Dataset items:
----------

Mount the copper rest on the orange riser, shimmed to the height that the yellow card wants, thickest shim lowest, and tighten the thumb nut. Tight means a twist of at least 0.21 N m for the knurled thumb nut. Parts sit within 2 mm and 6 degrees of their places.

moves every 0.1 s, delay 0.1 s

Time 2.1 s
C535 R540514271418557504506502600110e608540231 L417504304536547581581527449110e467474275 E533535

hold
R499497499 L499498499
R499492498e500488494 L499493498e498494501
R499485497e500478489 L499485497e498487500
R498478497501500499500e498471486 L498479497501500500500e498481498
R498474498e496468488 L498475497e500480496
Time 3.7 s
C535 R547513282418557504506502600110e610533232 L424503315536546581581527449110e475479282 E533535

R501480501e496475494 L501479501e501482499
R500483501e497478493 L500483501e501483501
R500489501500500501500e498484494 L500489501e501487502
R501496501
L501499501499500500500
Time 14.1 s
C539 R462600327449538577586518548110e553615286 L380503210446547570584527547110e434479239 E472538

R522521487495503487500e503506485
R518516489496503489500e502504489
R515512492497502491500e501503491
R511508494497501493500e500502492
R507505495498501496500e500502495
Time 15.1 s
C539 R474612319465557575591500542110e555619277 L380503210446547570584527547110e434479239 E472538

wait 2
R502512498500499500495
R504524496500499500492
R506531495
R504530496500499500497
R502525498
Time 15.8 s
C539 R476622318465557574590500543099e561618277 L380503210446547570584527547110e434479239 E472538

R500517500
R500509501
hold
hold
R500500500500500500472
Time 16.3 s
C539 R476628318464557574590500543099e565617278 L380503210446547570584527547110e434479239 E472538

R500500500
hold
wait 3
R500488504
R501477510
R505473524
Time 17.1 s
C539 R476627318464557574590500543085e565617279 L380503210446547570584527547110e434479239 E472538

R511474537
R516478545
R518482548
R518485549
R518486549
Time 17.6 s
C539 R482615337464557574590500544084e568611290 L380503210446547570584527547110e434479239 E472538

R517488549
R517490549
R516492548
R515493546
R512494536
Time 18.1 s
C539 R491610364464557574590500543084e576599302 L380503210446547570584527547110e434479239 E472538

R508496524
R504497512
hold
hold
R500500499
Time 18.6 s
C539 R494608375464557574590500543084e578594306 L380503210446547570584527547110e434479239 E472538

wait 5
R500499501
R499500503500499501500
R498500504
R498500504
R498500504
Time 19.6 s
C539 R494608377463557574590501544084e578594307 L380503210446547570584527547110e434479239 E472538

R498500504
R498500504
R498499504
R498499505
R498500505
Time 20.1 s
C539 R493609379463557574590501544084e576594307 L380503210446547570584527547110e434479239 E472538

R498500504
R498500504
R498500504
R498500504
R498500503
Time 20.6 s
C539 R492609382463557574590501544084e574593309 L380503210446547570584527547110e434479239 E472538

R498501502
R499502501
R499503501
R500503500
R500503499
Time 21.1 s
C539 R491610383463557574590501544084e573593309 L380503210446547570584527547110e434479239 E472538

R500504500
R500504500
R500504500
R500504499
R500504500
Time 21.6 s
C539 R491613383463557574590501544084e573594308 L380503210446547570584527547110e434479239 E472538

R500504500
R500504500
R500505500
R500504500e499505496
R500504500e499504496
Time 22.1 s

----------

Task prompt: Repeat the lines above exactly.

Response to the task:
Mount the copper rest on the orange riser, shimmed to the height that the yellow card wants, thickest shim lowest, and tighten the thumb nut. Tight means a twist of at least 0.21 N m for the knurled thumb nut. Parts sit within 2 mm and 6 degrees of their places.

moves every 0.1 s, delay 0.1 s

Time 2.1 s
C535 R540514271418557504506502600110e608540231 L417504304536547581581527449110e467474275 E533535

hold
R499497499 L499498499
R499492498e500488494 L499493498e498494501
R499485497e500478489 L499485497e498487500
R498478497501500499500e498471486 L498479497501500500500e498481498
R498474498e496468488 L498475497e500480496
Time 3.7 s
C535 R547513282418557504506502600110e610533232 L424503315536546581581527449110e475479282 E533535

R501480501e496475494 L501479501e501482499
R500483501e497478493 L500483501e501483501
R500489501500500501500e498484494 L500489501e501487502
R501496501
L501499501499500500500
Time 14.1 s
C539 R462600327449538577586518548110e553615286 L380503210446547570584527547110e434479239 E472538

R522521487495503487500e503506485
R518516489496503489500e502504489
R515512492497502491500e501503491
R511508494497501493500e500502492
R507505495498501496500e500502495
Time 15.1 s
C539 R474612319465557575591500542110e555619277 L380503210446547570584527547110e434479239 E472538

wait 2
R502512498500499500495
R504524496500499500492
R506531495
R504530496500499500497
R502525498
Time 15.8 s
C539 R476622318465557574590500543099e561618277 L380503210446547570584527547110e434479239 E472538

R500517500
R500509501
hold
hold
R500500500500500500472
Time 16.3 s
C539 R476628318464557574590500543099e565617278 L380503210446547570584527547110e434479239 E472538

R500500500
hold
wait 3
R500488504
R501477510
R505473524
Time 17.1 s
C539 R476627318464557574590500543085e565617279 L380503210446547570584527547110e434479239 E472538

R511474537
R516478545
R518482548
R518485549
R518486549
Time 17.6 s
C539 R482615337464557574590500544084e568611290 L380503210446547570584527547110e434479239 E472538

R517488549
R517490549
R516492548
R515493546
R512494536
Time 18.1 s
C539 R491610364464557574590500543084e576599302 L380503210446547570584527547110e434479239 E472538

R508496524
R504497512
hold
hold
R500500499
Time 18.6 s
C539 R494608375464557574590500543084e578594306 L380503210446547570584527547110e434479239 E472538

wait 5
R500499501
R499500503500499501500
R498500504
R498500504
R498500504
Time 19.6 s
C539 R494608377463557574590501544084e578594307 L380503210446547570584527547110e434479239 E472538

R498500504
R498500504
R498499504
R498499505
R498500505
Time 20.1 s
C539 R493609379463557574590501544084e576594307 L380503210446547570584527547110e434479239 E472538

R498500504
R498500504
R498500504
R498500504
R498500503
Time 20.6 s
C539 R492609382463557574590501544084e574593309 L380503210446547570584527547110e434479239 E472538

R498501502
R499502501
R499503501
R500503500
R500503499
Time 21.1 s
C539 R491610383463557574590501544084e573593309 L380503210446547570584527547110e434479239 E472538

R500504500
R500504500
R500504500
R500504499
R500504500
Time 21.6 s
C539 R491613383463557574590501544084e573594308 L380503210446547570584527547110e434479239 E472538

R500504500
R500504500
R500505500
R500504500e499505496
R500504500e499504496
Time 22.1 s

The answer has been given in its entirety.